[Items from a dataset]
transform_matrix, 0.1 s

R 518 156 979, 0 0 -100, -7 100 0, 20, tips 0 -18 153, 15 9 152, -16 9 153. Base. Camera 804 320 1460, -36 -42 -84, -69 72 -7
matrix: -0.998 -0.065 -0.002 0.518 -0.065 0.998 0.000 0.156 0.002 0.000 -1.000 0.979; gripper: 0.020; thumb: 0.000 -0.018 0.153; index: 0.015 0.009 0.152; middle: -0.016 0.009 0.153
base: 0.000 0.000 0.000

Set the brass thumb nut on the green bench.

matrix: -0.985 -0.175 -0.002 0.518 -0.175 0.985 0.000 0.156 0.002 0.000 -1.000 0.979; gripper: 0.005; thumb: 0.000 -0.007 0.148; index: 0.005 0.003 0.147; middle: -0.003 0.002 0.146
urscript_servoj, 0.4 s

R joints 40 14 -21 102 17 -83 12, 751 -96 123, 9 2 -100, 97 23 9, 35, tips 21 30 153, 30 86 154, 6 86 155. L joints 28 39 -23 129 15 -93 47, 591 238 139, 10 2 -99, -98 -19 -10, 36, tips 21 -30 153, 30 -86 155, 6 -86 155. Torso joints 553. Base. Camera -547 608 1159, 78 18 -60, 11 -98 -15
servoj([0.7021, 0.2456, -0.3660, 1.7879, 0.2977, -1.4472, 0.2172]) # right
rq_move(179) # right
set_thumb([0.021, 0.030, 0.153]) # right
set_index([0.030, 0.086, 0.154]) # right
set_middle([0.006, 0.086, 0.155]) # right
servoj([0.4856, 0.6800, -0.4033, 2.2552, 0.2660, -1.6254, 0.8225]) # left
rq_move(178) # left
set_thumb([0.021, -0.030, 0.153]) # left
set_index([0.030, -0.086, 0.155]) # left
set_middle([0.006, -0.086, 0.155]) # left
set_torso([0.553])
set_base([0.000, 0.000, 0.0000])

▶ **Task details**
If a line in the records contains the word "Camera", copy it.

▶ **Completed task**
R 518 156 979, 0 0 -100, -7 100 0, 20, tips 0 -18 153, 15 9 152, -16 9 153. Base. Camera 804 320 1460, -36 -42 -84, -69 72 -7
R joints 40 14 -21 102 17 -83 12, 751 -96 123, 9 2 -100, 97 23 9, 35, tips 21 30 153, 30 86 154, 6 86 155. L joints 28 39 -23 129 15 -93 47, 591 238 139, 10 2 -99, -98 -19 -10, 36, tips 21 -30 153, 30 -86 155, 6 -86 155. Torso joints 553. Base. Camera -547 608 1159, 78 18 -60, 11 -98 -15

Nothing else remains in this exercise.